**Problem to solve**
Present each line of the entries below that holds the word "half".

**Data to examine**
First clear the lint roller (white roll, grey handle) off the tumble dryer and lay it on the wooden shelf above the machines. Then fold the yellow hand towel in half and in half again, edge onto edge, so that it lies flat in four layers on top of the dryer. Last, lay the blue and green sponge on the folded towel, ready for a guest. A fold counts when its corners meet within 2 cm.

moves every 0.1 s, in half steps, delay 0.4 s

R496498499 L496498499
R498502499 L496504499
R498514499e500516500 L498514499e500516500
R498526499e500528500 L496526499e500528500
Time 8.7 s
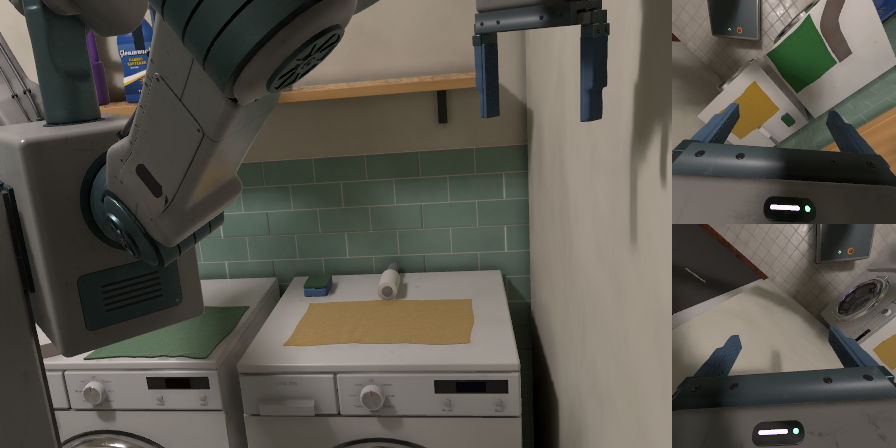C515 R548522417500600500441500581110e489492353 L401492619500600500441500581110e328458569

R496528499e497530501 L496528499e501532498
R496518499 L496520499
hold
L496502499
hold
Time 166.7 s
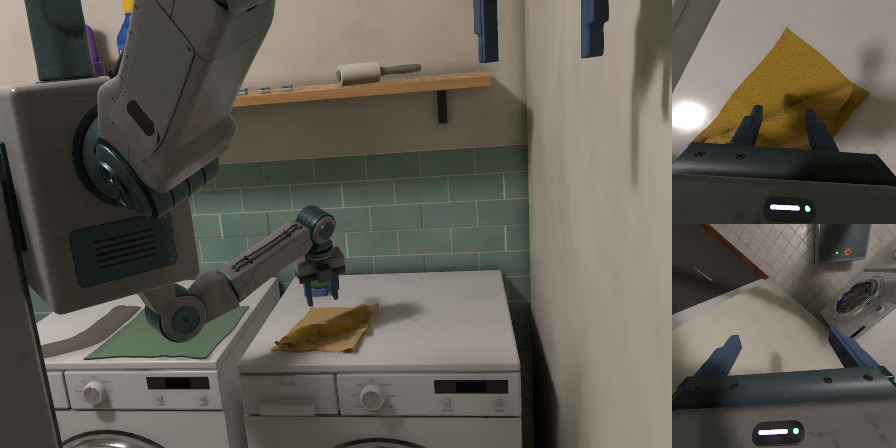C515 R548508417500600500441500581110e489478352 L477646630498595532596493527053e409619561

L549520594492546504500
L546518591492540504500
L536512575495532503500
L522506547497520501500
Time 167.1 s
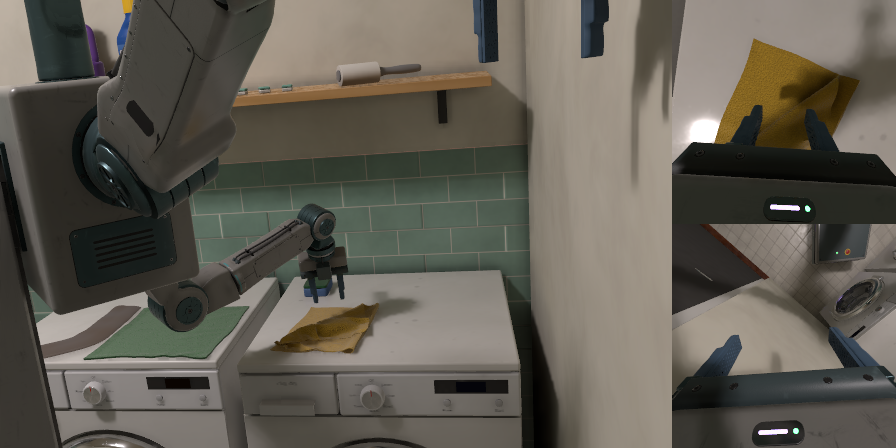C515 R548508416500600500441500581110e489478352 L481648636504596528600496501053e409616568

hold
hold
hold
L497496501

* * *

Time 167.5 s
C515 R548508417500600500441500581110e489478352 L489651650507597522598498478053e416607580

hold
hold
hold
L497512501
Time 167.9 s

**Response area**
First clear the lint roller (white roll, grey handle) off the tumble dryer and lay it on the wooden shelf above the machines. Then fold the yellow hand towel in half and in half again, edge onto edge, so that it lies flat in four layers on top of the dryer. Last, lay the blue and green sponge on the folded towel, ready for a guest. A fold counts when its corners meet within 2 cm.
moves every 0.1 s, in half steps, delay 0.4 s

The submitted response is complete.